Dalam penjelasannya atas hadits tersebut,
Syekh Muhammad bin Abdil Hadi As-Sindi berkata:
قوله
: (لا يتمنينّ أحدكم الخ) أي : لأنه كالتبرّي عن قضاء الله في أمر ينفعه في آخرته
Artinya, “Sabda Nabi, sungguh janganlah
kalian mengharapkan kematian, karena sesungguhnya hal tersebut seperti terbebas
dari kepastian Allah dalam perkara yang bermanfaat untuk akhiratnya,” (Lihat
Syekh Muhammad bin Abdil Hadi As-Sindi, Hasyiyah As-Sindi ‘alal Bukhari,
juz IV, halaman 50).
Dari keterangan hadits tersebut, para pakar
fiqih merumuskan bahwa mengharapkan kematian karena musibah yang menimpa
hukumnya makruh.
Saat terkena cobaan, manusia tidak
sepantasnya untuk berburuk sangka kepada Allah atau berputus asa, bisa jadi
musibah yang menimpa merupakan sesuatu yang terbaik untuk dunia dan urusan
akhiratnya, adakalanya menghapus dosa-dosa yang lalu dan mensucikan
kesalahan-kesalahan yang telah diperbuat.
Saat Nabi menyambangi laki-laki berusia senja
yang tengah mengalami sakit panas, ia bersabda, “thahurun, insya Allah” (tidak
apa-apa, insya Allah sakit ini mensucikan kesalahan-kesalahan).
Namun demikian, tidak selamanya berharap
kematian merupakan hal yang buruk. Mengharapkan kematian hukumnya bisa menjadi
sunnah apabila karena tujuan yang baik, misalkan berharap mati syahid di jalan
Allah, berharap mati di tiga kota suci (Mekah, Madinah dan Baitul Maqdis) atau
karena khawatir terfitnah agamanya. Disamakan dengan anjuran berharap mati di
tiga kota suci, berharap mati di tempatnya orang-orang saleh.

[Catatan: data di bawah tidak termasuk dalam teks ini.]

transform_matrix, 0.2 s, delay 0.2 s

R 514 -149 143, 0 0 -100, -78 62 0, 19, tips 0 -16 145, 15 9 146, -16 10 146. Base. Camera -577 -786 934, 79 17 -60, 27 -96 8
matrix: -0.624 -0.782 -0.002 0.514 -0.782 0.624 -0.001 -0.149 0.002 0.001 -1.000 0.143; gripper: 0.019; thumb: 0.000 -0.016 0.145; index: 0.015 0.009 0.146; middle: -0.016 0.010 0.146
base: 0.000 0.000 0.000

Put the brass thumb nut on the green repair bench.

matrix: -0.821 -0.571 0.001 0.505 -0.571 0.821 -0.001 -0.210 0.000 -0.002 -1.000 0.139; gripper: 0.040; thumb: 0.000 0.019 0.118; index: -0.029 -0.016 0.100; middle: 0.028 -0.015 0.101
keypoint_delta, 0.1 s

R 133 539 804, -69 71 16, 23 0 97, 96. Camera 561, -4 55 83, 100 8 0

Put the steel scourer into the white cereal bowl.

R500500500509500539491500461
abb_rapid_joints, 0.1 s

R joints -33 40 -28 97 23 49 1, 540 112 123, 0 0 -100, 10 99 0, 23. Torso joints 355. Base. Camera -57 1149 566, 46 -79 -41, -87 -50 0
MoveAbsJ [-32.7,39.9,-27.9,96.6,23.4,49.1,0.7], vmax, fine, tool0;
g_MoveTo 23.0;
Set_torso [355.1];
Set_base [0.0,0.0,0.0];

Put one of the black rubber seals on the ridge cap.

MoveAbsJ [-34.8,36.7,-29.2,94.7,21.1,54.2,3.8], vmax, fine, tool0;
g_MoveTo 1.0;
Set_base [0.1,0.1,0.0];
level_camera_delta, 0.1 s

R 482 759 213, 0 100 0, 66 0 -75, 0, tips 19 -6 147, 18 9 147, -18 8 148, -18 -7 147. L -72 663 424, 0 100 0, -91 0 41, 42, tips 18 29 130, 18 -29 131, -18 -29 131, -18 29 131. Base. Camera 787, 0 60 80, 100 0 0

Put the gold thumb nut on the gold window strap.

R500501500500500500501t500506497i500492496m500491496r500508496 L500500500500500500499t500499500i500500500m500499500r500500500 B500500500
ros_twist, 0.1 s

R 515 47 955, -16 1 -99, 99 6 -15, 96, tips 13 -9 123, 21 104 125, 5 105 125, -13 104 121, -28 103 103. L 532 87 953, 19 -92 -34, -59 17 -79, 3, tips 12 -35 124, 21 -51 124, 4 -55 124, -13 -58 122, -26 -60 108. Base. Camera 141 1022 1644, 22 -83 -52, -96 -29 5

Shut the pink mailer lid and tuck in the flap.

Syekh Ibnu Hajar Al-Haitami menegaskan:
وفي
المجموع يسن تمنيه ببلد شريف أي مكة أو المدينة أو بيت المقدس وينبغي أن يلحق بها
محال الصالحين
Artinya, “Di dalam Kitab Al-Majmu’, sunnah
mengharapkan kematian di tempat mulia, yaitu Mekah, Madinah dan Baitul Maqdis,
seyogianya disamakan juga dengan tiga tempat tersebut, tempatnya orang-orang
saleh,” (Lihat Syekh Ibnu Hajar Al-Haitami, Tuhfatul Muhtaj, juz III,
halaman 182).
Ada perbedaan istilah apakah berharap syahid
atau mati di tempat suci termasuk mengharapkan kematian atau bukan. Menurut
Syekh Sayyid Al-Bashri, mengharapkan kematian di tempat yang mulia sebenarnya
bukan termasuk mengharapkan kematian, namun mengaharapkan sifat atau kondisi
tertentu saat kematian tiba.
Syekh Ali Syibramalisi dan Syekh Abdul Hamid
Al-Syarwani tidak menyetujui kemutlakan pendapat Syekh Sayyid Al-Bashri di
atas, namun harus diperinci. Bila harapan tersebut dikhususkan dengan
perjalanan atau tahun tertentu, semisal saat berihram haji atau umrah berharap
mati di tanah suci dan tidak kembali ke tanah air, maka termasuk berharap
kematian.
Bila harapannya dimutlakan, maka bukan
termasuk berharap kematian, namun mengharapkan kondisi tertentu saat kematian
tiba, seperti berdoa menjadi syahid atau berada di tanah suci saat ajal
menjemput.
Dalam titik harapan yang dimutlakan ini, pada
hakikatnya seperti doa-doa pada umumnya, yaitu berdoa diberi kondisi yang
terbaik saat meninggal dunia. Seakan-akan ia berdoa “Bila engkau mematikanku, matikanlah
aku sebagai syahid atau di kota Mekah”, sebagaimana doa yang diteladankan Nabi
Yusuf “Matikanlah aku dalam keadaan Muslim dan susulah aku dengan orang-orang
saleh.”
Meski demikian, ulama-ulama tersebut sepakat
bahwa berharap mati di tanah suci hukumnya sunah, mereka hanya berbeda sudut
pandang dalam sebuah istilah “harapan kematian.” Namun sepakat secara hukum,
yaitu sunnah.
Penjelasan demikian sebagaimana keterangan
referensi di bawah ini:
قوله
)يسن تمنيه ببلد إلخ) بالتأمل الصادق يظهر أن تمني الشهادة
وتمني الموت بمحل شريف ليس من تمني الموت بل تمني صفة أو لازم له عند عروضه بصري
أقول وهذا فيما إذا تمنى ذلك وأطلق وأما إذا تمنى ما ذكر وقيده بنحو سفر أو عام
مخصوص فظاهر أنه من تمني الموت
Artinya, “Ucapan Syekh Ibnu Hajar, sunah
berharap kematian di tempat mulia, dengan pemikiran yang benar, tampak jelas
bahwa sesungguhnya berharap mati syahid dan mati di tempat mulia bukan termasuk
mengharapkan kematian, tetapi mengharapkan sifat atau kondisi yang menetapi
kematian saat ia tiba, keterangan dari Syekh Sayyid Al-Bashri. Aku (Syekh
Syarwani) berkomentar, yang demikian ini bila berharap kematian dan
memutlakannya. Adapun bila berharap mati sebagaimana demikian dan dibatasi
dengan perjalanan atau tahun tertentu, maka jelas bahwa hal tersebut termasuk
berharap kematian. Keterengan dari Syekh Ali Syibramalisi.”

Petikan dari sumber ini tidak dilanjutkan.